200 Schülerinnen und Schüler haben schon von den Kinderrechte-Workshops profitiert. Jetzt fehlen Fördergelder für weitere Angebote.
KinderrechteZwei Kölner Studentinnen entwickeln Workshops für Grundschulen
„Ich darf das!“, steht auf dem Flyer, neben dem Schriftzug flattert ein bunter Kinderdrachen im Wind. „Er symbolisiert die Kinderrechte. Wir helfen unseren jungen Teilnehmern, ihren Drachen fliegen zu lassen. Die drei Farben gelb, rot, blau stehen für unsere drei Leitlinien: Empowerment, Aufklärung und Partizipation“, sagt Elnara Valiyeva.
Die ehemalige Studentin der Sozialen Arbeit an der Internationalen Hochschule (IU) hat gemeinsam mit ihrer Kommilitonin Jasmin Saffari-Esfahani einen interaktiven Workshop über die zehn wichtigsten Kinderrechte entwickelt. Er streckt sich über einen Schultag, ist für vierte Grundschulklassen konzipiert und vermittelt Grundlagenwissen, wobei die Schülerinnen und Schüler aktiv in die Gestaltung einbezogen werden – etwa mithilfe von Rollenspielen, die darauf abzielen, dass Kinder lernen, wie sie sich selbstbestimmt verhalten und gegen Grenzverletzungen zur Wehr setzen können.
Hörspiele, Videos und ein Kinderrechte-Quiz
Eigens von den Studierenden erstellte Hörspiele und Videos, in denen es um den Alltag und die Risiken von Kindern geht, die aufgrund der Armut ihrer Familien in einer Kleiderfabrik arbeiten müssen, sollen die Kinderrechte spielerisch vermitteln und Einblicke in die Lebensrealitäten benachteiligter Kinder geben. Schließlich können die jungen Teilnehmenden ihr erlerntes Wissen bei einem Kinderrechte-Quiz erproben.
„Der Workshop soll Kindern beibringen, welche demokratischen Werte wichtig sind, wie sie für ihre Rechte einstehen und sie durchsetzen können. Sie sollen wissen, dass sie, genau wie Erwachsene, Rechte haben, die verbrieft sind. Es gibt Kinder, die geschlagen werden und mit niemandem darüber reden, weil sie gar nicht wissen, dass auch Kinder das Recht auf Schutz vor Gewalt haben“, sagt Elnara Valiyeva.
Die Kölnerin arbeitet ebenso wie Jasmin Saffari-Esfahani inzwischen in einer sozialen Einrichtung. Während ihres Studiums haben die beiden Kommilitoninnen erfahren, dass die Kinderrechte zwar in der UN-Kinderrechtskonvention niedergeschrieben sind, ihre Umsetzung in die Praxis aber noch stark hinterherhinkt.

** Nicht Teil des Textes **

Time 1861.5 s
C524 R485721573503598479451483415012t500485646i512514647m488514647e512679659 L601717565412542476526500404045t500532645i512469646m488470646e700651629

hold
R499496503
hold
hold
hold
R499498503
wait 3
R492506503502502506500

Die Studentinnen sahen dringenden Handlungsbedarf.
Mit der Unterstützung von Professor Kemal Bozay von der IU wurde aus ihrer Idee, Abhilfe zu schaffen, ein Projekt und aus dem Projekt ein Workshop. „Er vermittelt Kindern die Grundwerte unserer Demokratie. Wenn sie ihre Rechte kennen, sind Kinder nachweislich selbstbewusster. Sie können Ungerechtigkeiten besser reflektieren und darauf reagieren“, so Bozay, der auch als pädagogischer Leiter beim Verein „interKultur“ aktiv ist.

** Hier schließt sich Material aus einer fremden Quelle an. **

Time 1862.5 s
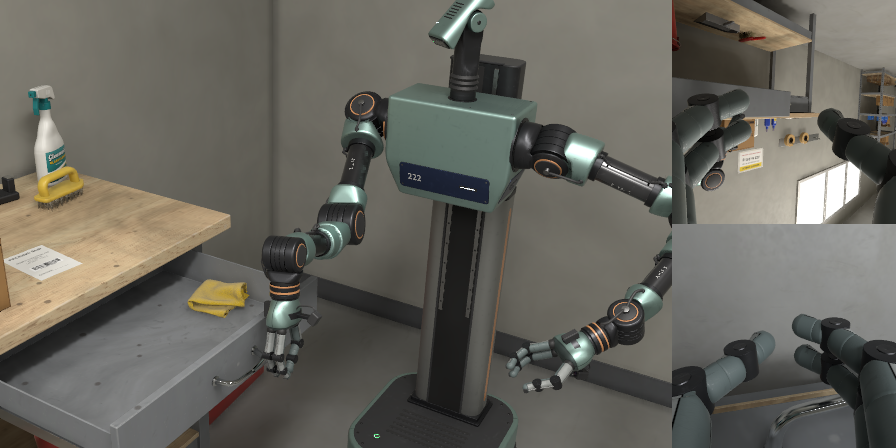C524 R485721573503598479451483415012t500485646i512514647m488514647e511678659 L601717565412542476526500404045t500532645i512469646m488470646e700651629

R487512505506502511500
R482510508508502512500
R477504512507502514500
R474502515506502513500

Stadt Köln zahlt 5000 Euro Förderzuschuss
In Kooperation mit diesem Verein haben sich die beiden Sozialarbeiterinnen beim Bundesprogramm „Demokratie leben“ beworben – und die Jury mit ihrem Workshop-Konzept „Ich darf das! Alles, was Kinder über ihre Rechte wissen sollten“ überzeugt. Von der Stadt Köln erhielten sie dafür einen Förderzuschuss in Höhe von 5000 Euro.
Mit dem Geld haben Saffari-Esfahani und Valiyeva Workshops für 120 Viertklässler an sechs Kölner Grundschule anbieten können – darunter auch für die Gemeinschaftsgrundschule Köln-Flittard. „Die beiden Leiterinnen haben das Thema Kinderrechte sehr abwechslungsreich aufgearbeitet und didaktisch perfekt an das Alter der Kinder angepasst. Es wäre optimal, wenn das Thema als fester Bestandteil in den vierten Klassen etabliert würde“, sagt Klassenlehrerin Kirsten Brunner.

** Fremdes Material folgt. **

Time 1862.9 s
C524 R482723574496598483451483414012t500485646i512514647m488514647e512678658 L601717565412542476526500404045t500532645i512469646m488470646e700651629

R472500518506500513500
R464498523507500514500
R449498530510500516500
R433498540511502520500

Workshops verbessern das soziale Miteinander in Kölner Klasse
Infolge der Workshops hätte sich das soziale Miteinander innerhalb der Klasse verbessert, und einige Schülerinnen und Schüler seien selbstsicherer geworden. „Ich finde das Recht auf Gleichheit das Beste, weil jedes Kind mit jedem spielen sollte, egal welche Hauptfarbe oder welche Behinderung es hat“, sagt die zehnjährige Lena. Und Jana, 10, ergänzt: „Dass man mit jedem spielen kann oder darf, wusste ich, aber dass es ein geschriebenes Recht auf Gleichheit gibt, das war mir neu.“
Die Viertklässler, die den Workshop absolviert haben, klären jetzt als Multiplikatoren ihre Mitschülerinnen und Mitschüler anderer Klassen über Kinderrechte auf, darüber, dass man sich bei Streit einmischen sollte und dass man seine Meinung äußeren kann und soll, ohne bestraft zu werden. „Wir haben uns sofort für den Workshop gemeldet, weil uns die Partizipation unserer Schülerinnen und Schüler wichtig ist. Ich finde es gut, wenn Expertinnen an unsere Schulen kommen, der Impuls von außen ist für die Kinder perfekt“, sagt Dorothee Braach. Die Schulleiterin wünscht sich, dass die Workshops fortgesetzt werden.
Schon zwei Preise für die Worksop-Idee erhalten
Dorothee Braachs Wunsch wird zunächst unerfüllt bleiben, denn der Förderbetrag ist ausgegeben. „Es stehen noch mehr als 20 Grundschulen auf der Warteliste. Wir müssen sie vertrösten, da wir die Workshops nicht aus eigener Tasche finanzieren können. Wir werden weitere Fördergelder beantragen, aber Unterstützung für Soziale Arbeit an Schulen zu erhalten, ist sehr schwierig“, sagt Valiyeva.
Mit der Idee, einen Workshop anzubieten, in dem sich Viertklässlerinnen und Viertklässler auf eine Entdeckungsreise zu den zehn wichtigsten Rechten der UN-Kinderrechtskonvention begeben, haben die beiden Projektgründerinnen auch den Publikumspreis des „IU Spirit Awards 2024“ erhalten.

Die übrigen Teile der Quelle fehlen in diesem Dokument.